Moreover, speech recognition algorithms often reflect biases as well. A study published in The Proceedings of the National Academy of Sciences indicated that leading companies' speech recognition systems were twice as likely to misinterpret audio from Black speakers compared to white speakers.
SeamlessM4T is not exempt from these issues. In a white paper accompanying the blog post, Meta acknowledges that the model tends to “overgeneralize to masculine forms when translating from neutral terms” and performs more effectively when drawing from masculine references (e.g., the English pronoun “he”) in many languages.
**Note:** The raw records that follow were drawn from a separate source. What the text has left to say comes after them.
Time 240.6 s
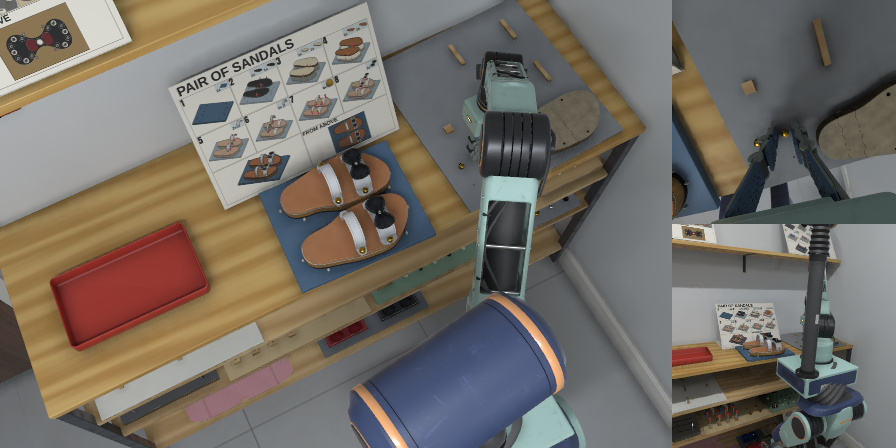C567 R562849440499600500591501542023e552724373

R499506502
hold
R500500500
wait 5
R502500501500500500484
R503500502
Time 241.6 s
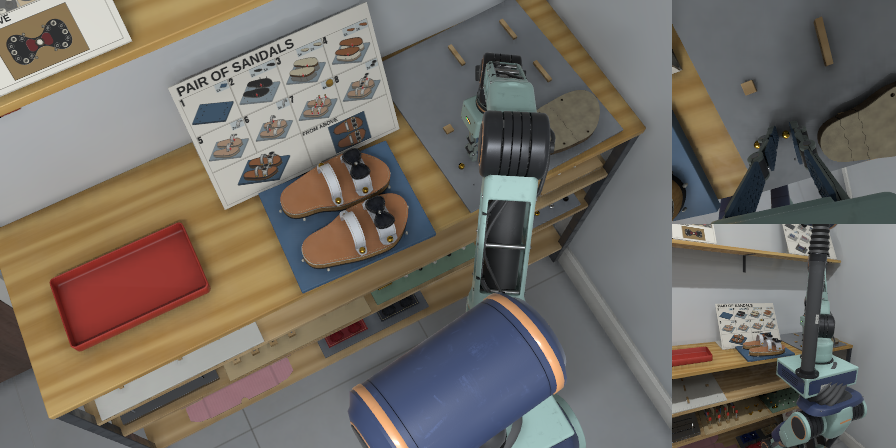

Additionally, lacking gender context, SeamlessM4T opts for masculine translations about 10% of the time, potentially due to an “overrepresentation of masculine lexica” within the training data, as per Meta's speculation.
While Meta maintains that SeamlessM4T does not introduce excessive instances of toxic text in its translations, a common issue with AI translation and generative models, it is not without flaws. In certain languages, such as Bengali and Kyrgyz, SeamlessM4T produced more toxic translations—particularly regarding socioeconomic status and culture. It is also more likely to generate toxic translations related to sexual orientation and religion.
Meta indicates that the public demo of SeamlessM4T includes a filter to address toxicity in both inputted and generated speech; however, this filter is not included by default in the open-source version of the model.
A critical concern not addressed in the white paper involves the erosion of lexical richness resulting from excessive reliance on AI translators. Unlike AI, human translators bring individual nuances to their work. They might explicate information, normalize phrases, or condense meaning, creating distinct expressions referred to informally as “translationese.” While AI may produce more “accurate” translations, this could occur at the cost of varied and dynamic interpretations.
Given these considerations, Meta advises against using SeamlessM4T for long-form translations and certified documents recognized by governmental entities and translation authorities. They also recommend refraining from employing the model in medical or legal contexts—presumably as a precaution against potential mistranslations.
This caution is warranted; there have been instances where AI mistranslations led to critical misunderstandings in law enforcement. In September 2012, police mistakenly confronted a Kurdish man for suspected terrorism due to a mistranslated text message. In 2017, a Kansas officer used Google Translate to communicate with a Spanish speaker regarding a car search. Due to inaccuracies in the translation, the driver did not fully comprehend the situation, resulting in the case being dismissed.
“This unified system approach minimizes errors and delays, enhancing the efficiency and quality of the translation process, and brings us closer to achieving seamless communication,” Pino remarked. “Looking ahead, we aim to explore how this foundational model can unlock new communication possibilities—ultimately fostering a world where everyone can be understood.”
Let’s hope that in this envisioned future, the human touch is not entirely overlooked.